Raccontare il mondo ai giovani: la sfida di Vice News

Intervista a Kevin Sutcliffe, coordinatore per l’Europa delle News di Vice: un nuovo progetto editoriale on-line che cerca di raccontare il mondo ai giovani

di Cora Ranci
@coraranci

 

11 settembre 2014 – In Italia, alcuni quotidiani on-line hanno abolito la voce “esteri” dal menù di navigazione della home page perché, pare, non attira abbastanza clic (a proposito, leggete l’intervista realizzata da Angelo Miotto al direttore de La Stampa Mario Calabresi). Negli USA, invece, è nato da pochi mesi un progetto editoriale sul web che ha puntato tutto sugli esteri. Adesso si sta espandendo anche in Europa, con grande successo di traffico. Si tratta di Vice News. Al Premio Ilaria Alpi di Riccione, nei giorni scorsi, abbiamo incontrato Kevin Sutcliffe, il responsabile della sezione europea del sito, e gli abbiamo fatto qualche domanda.
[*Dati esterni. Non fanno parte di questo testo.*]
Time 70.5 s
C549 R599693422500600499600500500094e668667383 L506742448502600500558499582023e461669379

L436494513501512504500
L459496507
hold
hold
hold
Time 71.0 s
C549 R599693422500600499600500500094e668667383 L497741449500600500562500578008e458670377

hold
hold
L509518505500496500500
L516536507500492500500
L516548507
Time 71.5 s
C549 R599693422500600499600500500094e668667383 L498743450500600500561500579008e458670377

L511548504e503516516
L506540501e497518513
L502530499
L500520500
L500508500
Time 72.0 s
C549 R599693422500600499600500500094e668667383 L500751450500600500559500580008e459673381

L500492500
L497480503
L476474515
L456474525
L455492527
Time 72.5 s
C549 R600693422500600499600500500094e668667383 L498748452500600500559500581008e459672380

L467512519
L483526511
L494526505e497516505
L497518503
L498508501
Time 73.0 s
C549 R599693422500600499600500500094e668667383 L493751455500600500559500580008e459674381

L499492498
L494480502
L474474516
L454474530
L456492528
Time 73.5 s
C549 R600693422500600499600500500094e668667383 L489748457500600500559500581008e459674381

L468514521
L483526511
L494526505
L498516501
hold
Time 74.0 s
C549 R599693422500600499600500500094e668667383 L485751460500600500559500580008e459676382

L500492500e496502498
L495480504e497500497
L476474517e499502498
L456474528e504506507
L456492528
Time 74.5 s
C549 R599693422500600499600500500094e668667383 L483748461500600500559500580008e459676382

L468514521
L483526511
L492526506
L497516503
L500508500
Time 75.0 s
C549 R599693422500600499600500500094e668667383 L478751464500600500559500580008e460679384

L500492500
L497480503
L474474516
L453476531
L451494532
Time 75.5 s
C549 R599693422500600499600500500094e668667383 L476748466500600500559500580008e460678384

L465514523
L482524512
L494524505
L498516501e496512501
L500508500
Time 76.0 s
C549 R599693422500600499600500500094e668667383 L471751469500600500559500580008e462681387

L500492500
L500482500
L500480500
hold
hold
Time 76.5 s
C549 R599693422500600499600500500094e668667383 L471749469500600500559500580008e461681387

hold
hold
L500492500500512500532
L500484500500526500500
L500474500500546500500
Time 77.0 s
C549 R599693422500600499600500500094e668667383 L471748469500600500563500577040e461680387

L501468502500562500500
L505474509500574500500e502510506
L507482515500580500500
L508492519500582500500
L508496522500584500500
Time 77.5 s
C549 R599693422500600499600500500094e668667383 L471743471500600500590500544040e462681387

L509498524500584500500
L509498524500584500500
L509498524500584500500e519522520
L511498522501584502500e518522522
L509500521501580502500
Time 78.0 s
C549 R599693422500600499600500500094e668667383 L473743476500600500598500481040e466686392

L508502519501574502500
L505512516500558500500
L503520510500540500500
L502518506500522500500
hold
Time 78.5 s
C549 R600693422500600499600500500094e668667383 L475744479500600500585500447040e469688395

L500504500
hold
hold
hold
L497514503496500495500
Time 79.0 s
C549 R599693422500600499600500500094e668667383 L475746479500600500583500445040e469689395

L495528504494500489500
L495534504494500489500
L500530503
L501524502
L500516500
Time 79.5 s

La sera stessa, Sutcliffe sarà sul palco accanto a Giulietto Chiesa, Giuliano Battiston e Gigi Riva per parlare del ruolo dei media nelle crisi internazionali. Verrà proiettata una clip di pochi minuti, un montato veloce che riassume in pochi fotogrammi lo stile di Vice News: sono immagini dall’Ucraina, immagini di guerra. L’inviato di Vice è giovanissimo: casco militare in testa, lo vediamo in prima linea accanto ai rivoltosi, che rischia la vita per raccontarci quello che vede. Poco dopo, dai giornalisti italiani le critiche: «il video descrive, non interpreta» – «c’è un voyerismo bellico» – «è un selfie prolungato». Che piaccia o no, quel modo di fare giornalismo lascia abbastanza sgomenti all’impatto, perché spezza i canoni tradizionali del giornalismo cui siamo abituati.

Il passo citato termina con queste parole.